Whether it`s at the Royal Winter Fair or The World Rowing Championships Cristy Nurse aims high! In September 2011 she was part of Canada’s women’s eight team and brought home the silver medal from the World Rowing Championships in Bled, Slovenia. Today she is giving everything she’s got to earn a spot on the team that will compete in the 2012 Olympics in London, England. Focused, excited and committed to standing on the podium, she modestly gives a lot of credit to her farm background for the opportunities that have opened up for her.


Cristy Nurse ShowingTwenty-five year old Cristy grew up on her parent’s dairy farm, Monteith Holsteins, in Georgetown, Ontario. “My parents exhibit both dairy cattle and Clydesdale horses, so I became involved with competing at an early age. I also began competing in hunter/jumper competitions when I was young and continued to keep a horse and compete until late in high school. Through 4-H my sister and I also acquired and began breeding and showing sheep, so we truly had a well-rounded experience in terms of animal care and competition.”


Cristy is well aware that many kids from farms don’t get to compete in a lot of sports or activities because of their responsibilities at home and then she adds, “For me, it was the exact opposite. My dad would always say ‘You can milk cows for the rest of your life if you want to, but you only get a chance to do these things once. He often stayed home and would do chores alone so my mom could take my siblings and me to our practices and games. I really could not have achieved much in sport without that kind of support from both my parents.”


Jeff and Kenda Nurse deflect praise saying, that “From the time she was a little girl, Cristy always gave 110%.” Both parents are qualified judges but they are quick to note. “Cristy started showing young but we never pushed her into it. She started showing at several small fairs, where it was fun and she was successful.

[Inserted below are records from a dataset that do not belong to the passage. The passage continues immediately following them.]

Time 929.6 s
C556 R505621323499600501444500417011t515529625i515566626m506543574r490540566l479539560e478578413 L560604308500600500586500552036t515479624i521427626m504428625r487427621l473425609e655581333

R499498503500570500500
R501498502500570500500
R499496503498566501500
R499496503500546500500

She would get nervous but not frightened. We always had Cristy show her own calves at all the major open shows we went to as well.” Jeff feels strongly, “I think it is a mistake to bring in a ‘ringer’ to show a 4-H member’s calf. This gave her confidence that we believed in her ability.”


Beyond their obvious family fondness for livestock, the Nurse family enjoys watching and participating in sports and have always been big fans of the Olympic Games. Cristy recalls that “Rowing was a sport we watched together and I always found it exciting to see how much the country gets behind its athletes during those big Olympic moments but I never had access to a club.” Fortunately, as Cristy proceeded toward her career goal of becoming a lawyer she was able to give rowing a try. “In 2006, I got a summer job interning at a Mississauga law firm that was reasonably close to the Don Rowing Club, so it seemed like a perfect opportunity.”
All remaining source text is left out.